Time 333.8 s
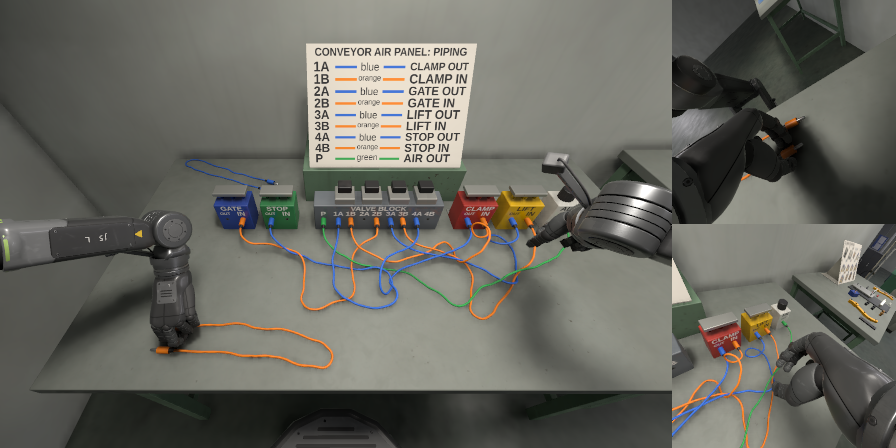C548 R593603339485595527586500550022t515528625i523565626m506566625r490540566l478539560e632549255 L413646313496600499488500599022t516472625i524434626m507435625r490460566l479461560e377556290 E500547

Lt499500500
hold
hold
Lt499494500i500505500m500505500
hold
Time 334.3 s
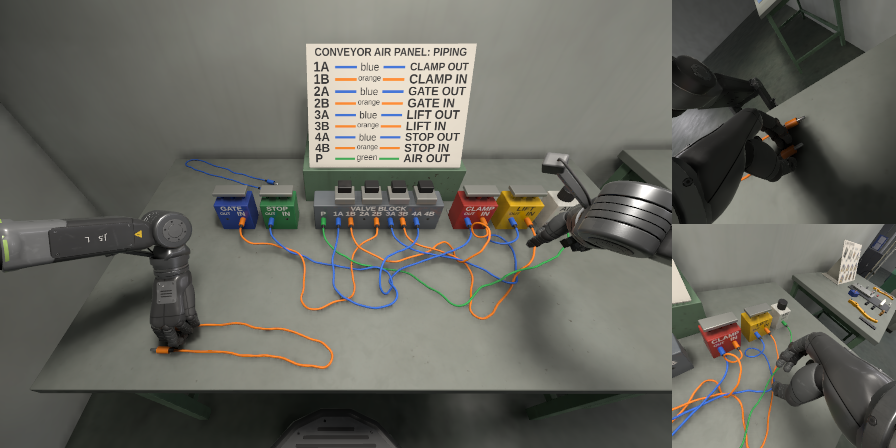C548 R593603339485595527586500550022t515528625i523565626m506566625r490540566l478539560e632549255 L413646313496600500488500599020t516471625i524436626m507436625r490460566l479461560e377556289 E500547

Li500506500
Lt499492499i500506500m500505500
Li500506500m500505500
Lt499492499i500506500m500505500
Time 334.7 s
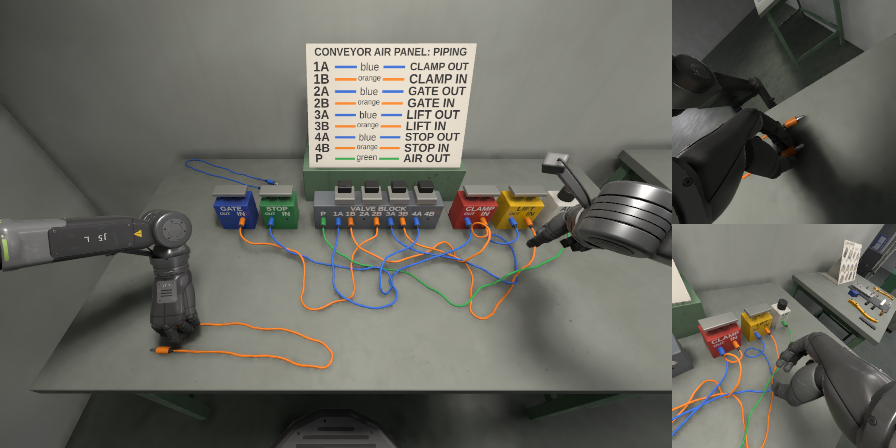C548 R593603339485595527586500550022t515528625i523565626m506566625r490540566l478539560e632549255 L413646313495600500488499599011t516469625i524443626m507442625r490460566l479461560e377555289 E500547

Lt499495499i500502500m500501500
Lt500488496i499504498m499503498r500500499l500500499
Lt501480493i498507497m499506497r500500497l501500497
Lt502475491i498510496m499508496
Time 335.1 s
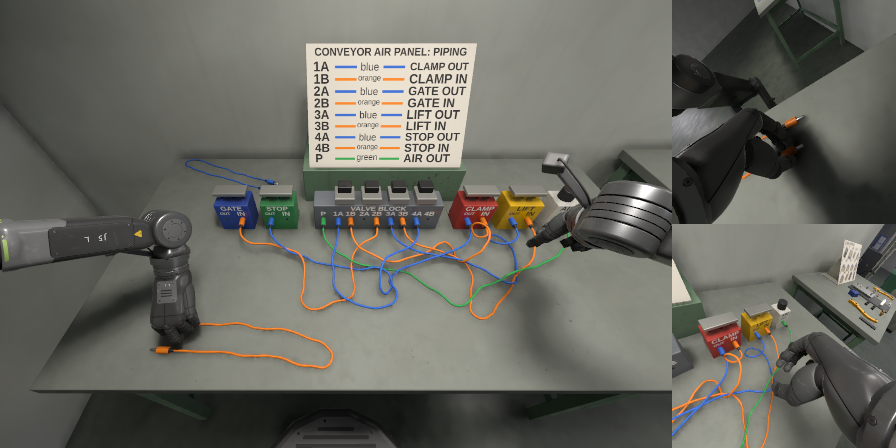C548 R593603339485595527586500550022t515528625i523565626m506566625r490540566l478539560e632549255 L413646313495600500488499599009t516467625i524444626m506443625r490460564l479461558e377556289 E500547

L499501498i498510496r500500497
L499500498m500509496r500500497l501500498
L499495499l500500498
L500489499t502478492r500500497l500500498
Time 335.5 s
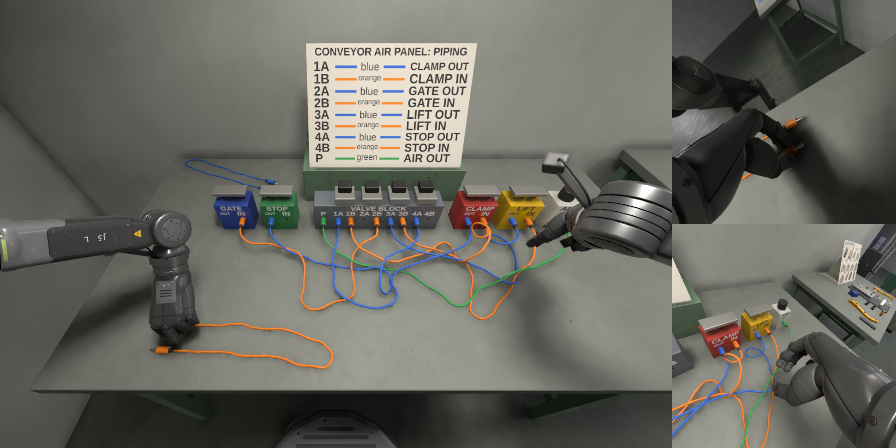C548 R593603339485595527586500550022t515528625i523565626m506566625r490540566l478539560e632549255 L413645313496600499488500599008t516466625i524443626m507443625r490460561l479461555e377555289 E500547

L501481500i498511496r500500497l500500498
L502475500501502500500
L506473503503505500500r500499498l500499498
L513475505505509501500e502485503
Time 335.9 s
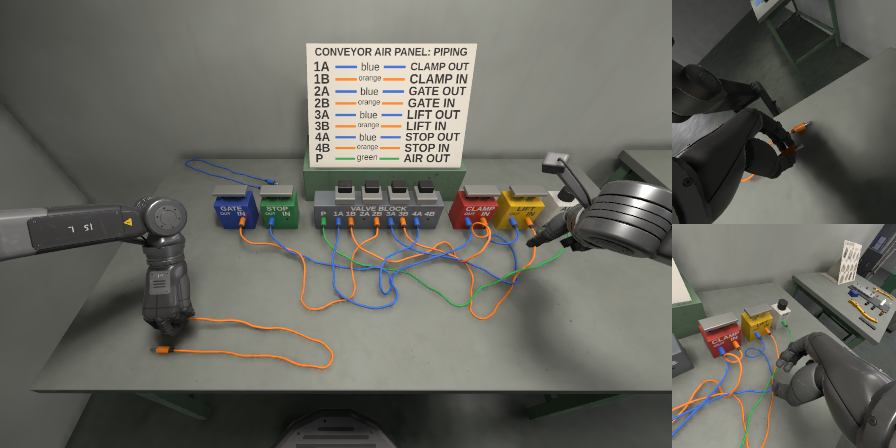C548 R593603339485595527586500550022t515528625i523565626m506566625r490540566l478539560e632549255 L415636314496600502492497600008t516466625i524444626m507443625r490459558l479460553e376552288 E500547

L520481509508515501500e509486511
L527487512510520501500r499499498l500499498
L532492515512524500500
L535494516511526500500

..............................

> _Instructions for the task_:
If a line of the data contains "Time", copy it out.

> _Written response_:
Time 333.8 s
Time 334.3 s
Time 334.7 s
Time 335.1 s
Time 335.5 s
Time 335.9 s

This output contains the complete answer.